Problems and expediencies in human 31P spectroscopy. The definition of localized volumes, dealing with saturation and the technique-dependence of quantification.

Several technological problems in in vivo localized spectroscopy of metabolism are discussed in the context of comparing data obtained by different means. Deficiencies in spectroscopy localization methods can produce spectra that are dominated by artefactual signals derived from outside of selected volumes. Such artefacts are not usually correctly accounted for by representations of the profiles of the transverse magnetization alone. Selected sensitive volumes should be defined in terms of the size of tissue contributing the major fraction of signal to an observed spectrum, which is the integrated response from the sample including any phase cancellation effects. Phase cancellation in one-dimensional localization techniques employing excitation by an RF field with uniform phase distribution and surface coil detection such as depth resolved surface coil spectroscopy, chemical shift imaging (CSI) and rotating frame zeugmatography (RFZ) can significantly alter the effective radius of the sensitive volumes depending on the sample distribution and the extent of the homogeneous region of the magnet.
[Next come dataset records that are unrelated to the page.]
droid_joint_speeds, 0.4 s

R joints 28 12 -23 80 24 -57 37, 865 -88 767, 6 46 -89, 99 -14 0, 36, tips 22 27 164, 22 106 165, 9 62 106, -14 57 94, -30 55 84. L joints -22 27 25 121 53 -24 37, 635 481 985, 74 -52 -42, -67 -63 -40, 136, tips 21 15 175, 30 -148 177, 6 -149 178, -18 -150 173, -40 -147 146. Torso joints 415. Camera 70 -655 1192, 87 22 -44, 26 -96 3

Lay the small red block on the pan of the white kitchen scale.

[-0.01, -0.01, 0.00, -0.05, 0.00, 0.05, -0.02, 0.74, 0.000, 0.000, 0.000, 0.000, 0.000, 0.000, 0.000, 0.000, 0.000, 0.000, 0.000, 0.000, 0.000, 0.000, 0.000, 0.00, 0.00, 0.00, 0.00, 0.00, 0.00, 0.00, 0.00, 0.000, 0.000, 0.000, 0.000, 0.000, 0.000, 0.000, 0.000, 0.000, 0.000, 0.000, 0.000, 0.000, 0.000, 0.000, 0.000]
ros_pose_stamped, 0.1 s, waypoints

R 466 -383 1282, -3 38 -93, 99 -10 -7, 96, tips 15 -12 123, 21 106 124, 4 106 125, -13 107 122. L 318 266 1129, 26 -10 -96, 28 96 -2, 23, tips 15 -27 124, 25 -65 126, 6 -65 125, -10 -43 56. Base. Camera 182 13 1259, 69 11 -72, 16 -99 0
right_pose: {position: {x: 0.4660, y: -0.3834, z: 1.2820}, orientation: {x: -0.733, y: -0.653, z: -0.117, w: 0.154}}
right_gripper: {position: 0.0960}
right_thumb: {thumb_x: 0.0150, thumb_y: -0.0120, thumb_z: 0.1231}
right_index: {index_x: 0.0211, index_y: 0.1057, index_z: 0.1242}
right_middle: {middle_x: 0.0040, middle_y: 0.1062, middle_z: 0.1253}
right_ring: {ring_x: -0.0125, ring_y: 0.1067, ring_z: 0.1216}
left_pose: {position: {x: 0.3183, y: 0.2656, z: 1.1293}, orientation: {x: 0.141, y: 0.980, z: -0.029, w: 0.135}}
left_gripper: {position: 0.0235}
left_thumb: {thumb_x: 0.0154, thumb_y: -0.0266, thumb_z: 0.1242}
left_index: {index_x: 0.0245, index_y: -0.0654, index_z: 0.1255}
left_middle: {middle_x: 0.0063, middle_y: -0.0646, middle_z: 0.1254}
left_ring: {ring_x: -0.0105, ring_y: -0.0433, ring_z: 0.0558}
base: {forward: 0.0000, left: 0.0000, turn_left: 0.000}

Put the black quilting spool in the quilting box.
Also, discrete spatial sampling in RFZ and CSI can radiate signal artefacts of around 25% into adjacent elements depending on the location and distribution of signal sources. Acquisition delays between excitation and detection and partial saturation are other major sources of systematic error. Saturation factors for metabolites are not easily obtainable on localized volumes during clinical exams on an individual basis, but may be expediently obtained as larger-volume tissue-averages. Better documentation of saturation effects, acquisition delays and localized volume sizes is needed to compare and validate clinical results and performance.